Дома Нимфадора с наслаждением изорвала книжку со сказками, отправив обрывки в тот же самый камин, в котором вчера горели дневниковые письма к мистеру С.Т. Снейпу. Но самое последнее письмо она ещё вчера утром отнесла на почту, и теперь ненавидела себя за это.

«Я приду к нему и скажу: пошутила. Прихоть взбалмошной студентки, неудачная попытка флирта. Нет, я лучше сделаю вид, будто не знаю, о чём он говорит. Может быть, есть какая-нибудь другая Дора-дура, которая решила написать ему такую чушь. Нет, я приду к нему и… — тут взгляд Нимфадоры упал на коробочку с ягодной пастилой. — Да, я приду к нему — и швырну в лицо вот этой гнусной подачкой. Точно! В конце концов, нужно забрать у него Ласточку!»

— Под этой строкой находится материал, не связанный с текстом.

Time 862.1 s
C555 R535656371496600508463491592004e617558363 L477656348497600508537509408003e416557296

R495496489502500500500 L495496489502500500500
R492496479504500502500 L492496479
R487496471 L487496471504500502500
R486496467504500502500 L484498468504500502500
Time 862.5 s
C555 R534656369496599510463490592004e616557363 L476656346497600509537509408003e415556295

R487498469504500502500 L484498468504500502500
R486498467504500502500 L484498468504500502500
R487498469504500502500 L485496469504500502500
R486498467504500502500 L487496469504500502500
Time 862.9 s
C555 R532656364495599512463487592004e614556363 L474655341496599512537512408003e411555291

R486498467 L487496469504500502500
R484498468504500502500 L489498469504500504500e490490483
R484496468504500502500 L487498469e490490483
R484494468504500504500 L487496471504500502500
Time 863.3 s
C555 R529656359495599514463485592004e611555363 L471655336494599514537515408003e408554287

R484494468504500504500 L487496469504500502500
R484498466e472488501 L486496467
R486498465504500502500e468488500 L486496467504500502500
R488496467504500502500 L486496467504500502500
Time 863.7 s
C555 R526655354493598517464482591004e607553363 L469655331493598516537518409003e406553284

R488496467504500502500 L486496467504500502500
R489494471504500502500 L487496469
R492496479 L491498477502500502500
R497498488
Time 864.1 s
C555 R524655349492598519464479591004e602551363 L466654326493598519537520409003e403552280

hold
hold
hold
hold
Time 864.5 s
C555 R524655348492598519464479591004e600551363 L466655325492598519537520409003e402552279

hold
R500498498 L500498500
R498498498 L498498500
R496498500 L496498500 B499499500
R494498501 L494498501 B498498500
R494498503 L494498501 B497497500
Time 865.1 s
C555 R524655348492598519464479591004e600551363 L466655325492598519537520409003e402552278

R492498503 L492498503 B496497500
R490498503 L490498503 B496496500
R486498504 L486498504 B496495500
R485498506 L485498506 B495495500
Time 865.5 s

Метаясь по гостиной, Нимфадора в спешке переодевалась, красила губы ярко-алой помадой и едва не опрокинула мольберт Луны. Тонкая кашемировая шаль сползла с холста, оставив приоткрытой большую часть картины. С портрета на Нимфадору смотрел темноволосый юноша в синей оксфордской форме гребца, щуря близорукие зелёные глаза, — видимо, та самая таинственная «meilė» Луны.

Нимфадора тяжело вздохнула и поправила шаль. Она старалась не лезть в дела соседки. Со своими бы разобраться.

***

На улице ещё больше похолодало, хотя сильный ветер вроде бы утих. Под протекторами тяжёлых ботинок хрупала замёрзшая грязь.

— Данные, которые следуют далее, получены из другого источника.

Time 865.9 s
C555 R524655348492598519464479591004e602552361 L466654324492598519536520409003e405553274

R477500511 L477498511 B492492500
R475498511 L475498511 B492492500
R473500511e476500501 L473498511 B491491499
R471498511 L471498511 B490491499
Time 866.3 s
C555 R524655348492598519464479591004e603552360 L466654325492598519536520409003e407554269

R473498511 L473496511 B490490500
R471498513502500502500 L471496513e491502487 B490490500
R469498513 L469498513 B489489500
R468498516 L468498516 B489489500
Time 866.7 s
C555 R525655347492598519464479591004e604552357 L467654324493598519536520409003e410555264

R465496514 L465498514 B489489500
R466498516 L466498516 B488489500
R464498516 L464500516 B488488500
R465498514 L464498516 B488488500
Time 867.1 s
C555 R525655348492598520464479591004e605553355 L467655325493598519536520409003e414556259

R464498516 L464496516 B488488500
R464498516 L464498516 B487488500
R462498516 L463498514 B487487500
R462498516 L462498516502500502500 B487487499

Нимфадора радовалась и одновременно немного жалела, что не встретила в гостиной Луну, — та непременно попыталась бы её отговорить, успокоить, напоить чаем. И, возможно, ей бы это удалось.

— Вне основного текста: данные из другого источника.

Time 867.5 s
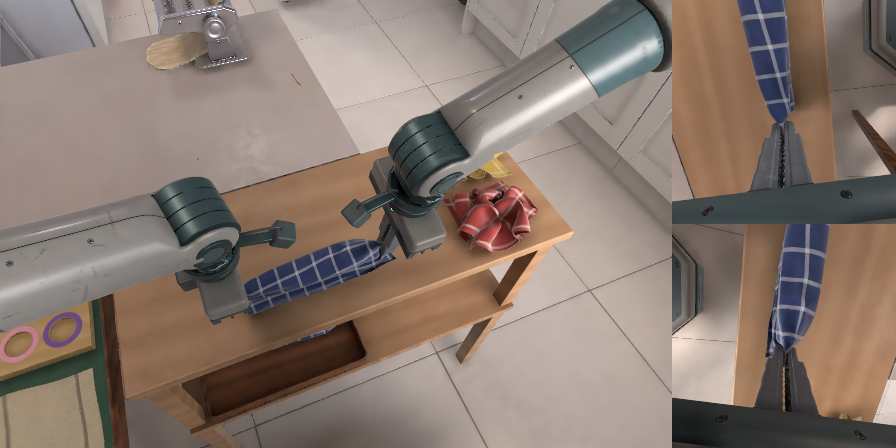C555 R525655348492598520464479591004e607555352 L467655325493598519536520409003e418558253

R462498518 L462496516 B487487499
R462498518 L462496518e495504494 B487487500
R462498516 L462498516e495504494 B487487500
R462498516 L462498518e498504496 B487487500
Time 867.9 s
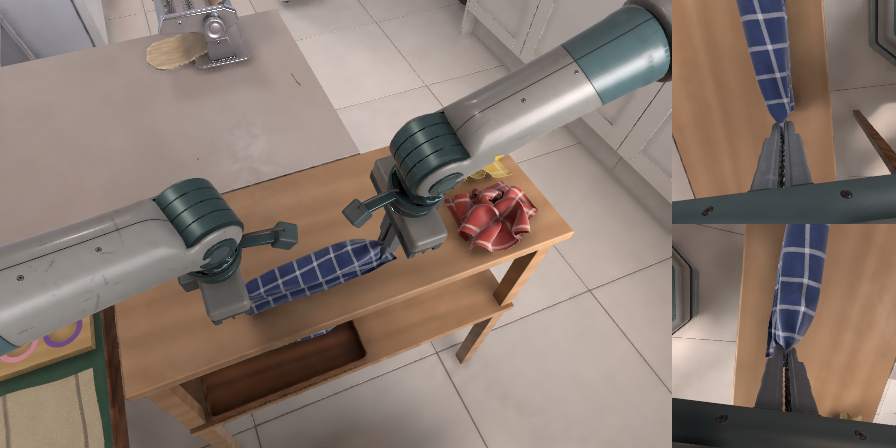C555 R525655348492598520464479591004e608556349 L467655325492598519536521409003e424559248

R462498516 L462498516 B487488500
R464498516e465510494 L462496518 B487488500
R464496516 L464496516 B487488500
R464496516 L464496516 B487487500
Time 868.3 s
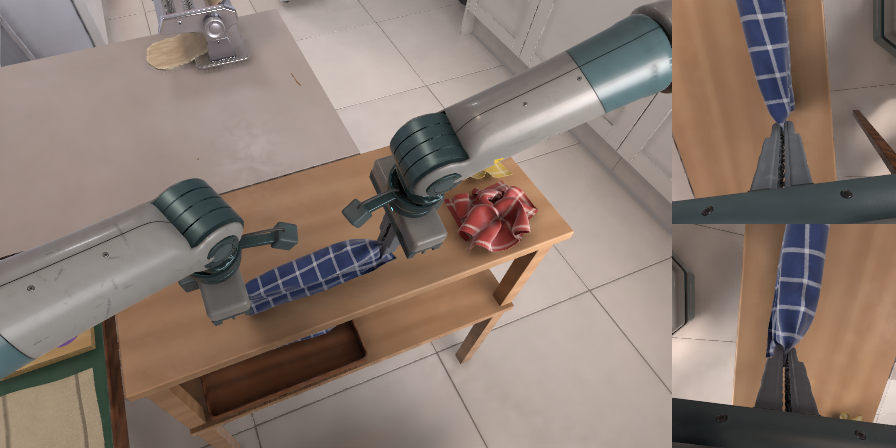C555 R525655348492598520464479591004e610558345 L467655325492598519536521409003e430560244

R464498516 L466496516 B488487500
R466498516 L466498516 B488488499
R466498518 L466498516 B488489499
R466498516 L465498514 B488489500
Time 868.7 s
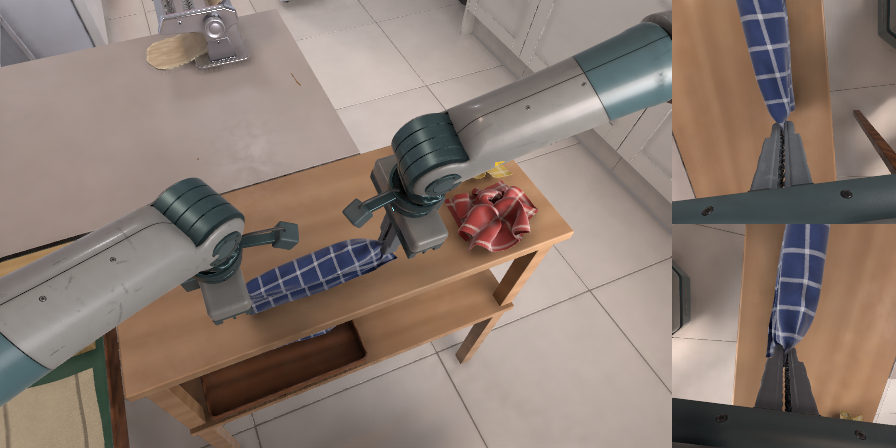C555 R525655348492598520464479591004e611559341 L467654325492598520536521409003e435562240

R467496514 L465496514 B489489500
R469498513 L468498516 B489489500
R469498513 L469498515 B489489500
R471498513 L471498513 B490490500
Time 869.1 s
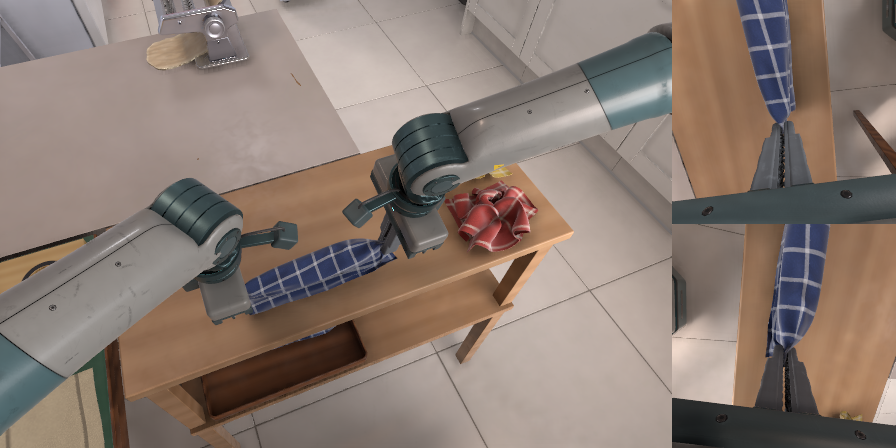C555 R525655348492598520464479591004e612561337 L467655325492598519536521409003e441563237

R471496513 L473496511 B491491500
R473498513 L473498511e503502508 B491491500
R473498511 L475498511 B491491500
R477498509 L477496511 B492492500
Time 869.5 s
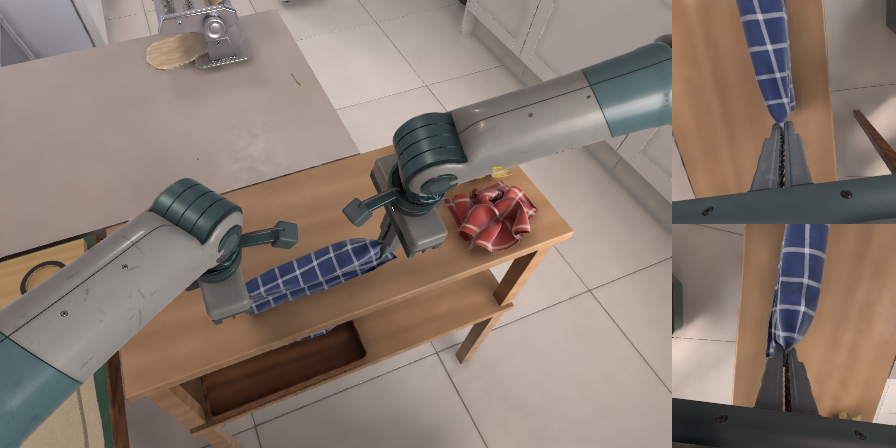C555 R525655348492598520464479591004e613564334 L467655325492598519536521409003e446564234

«Я просто заберу у него Ласточку, — утешала себя Нимфадора. — И, если удастся, незаметно пороюсь в ящике для писем, вдруг моё дурацкое послание уже дошло, но он не успел его прочитать?»

Она знала, что Люпин живёт недалеко от старого кладбища, возле которого была осенняя ярмарка.

И свернув на Линн-роад, пошла почти тем же путём, которым они неслись на Ласточке. Вдоль обочины дороги постепенно загорались первые фонари, проезжали, слепя фарами, редкие воскресные машины.

Ворота парка оказались закрыты, в железных прутьях ограды запуталась жёлтая нитка мишуры. Наверное, осталась с праздника.

Нимфадора подёргала калитку. Руки без перчаток мгновенно заледенели, и ей пришлось спрятать их в карманы. Однако на шум вышел недовольный кладбищенский сторож — тот самый старик, который когда-то интересовался рецептом засолки угрей.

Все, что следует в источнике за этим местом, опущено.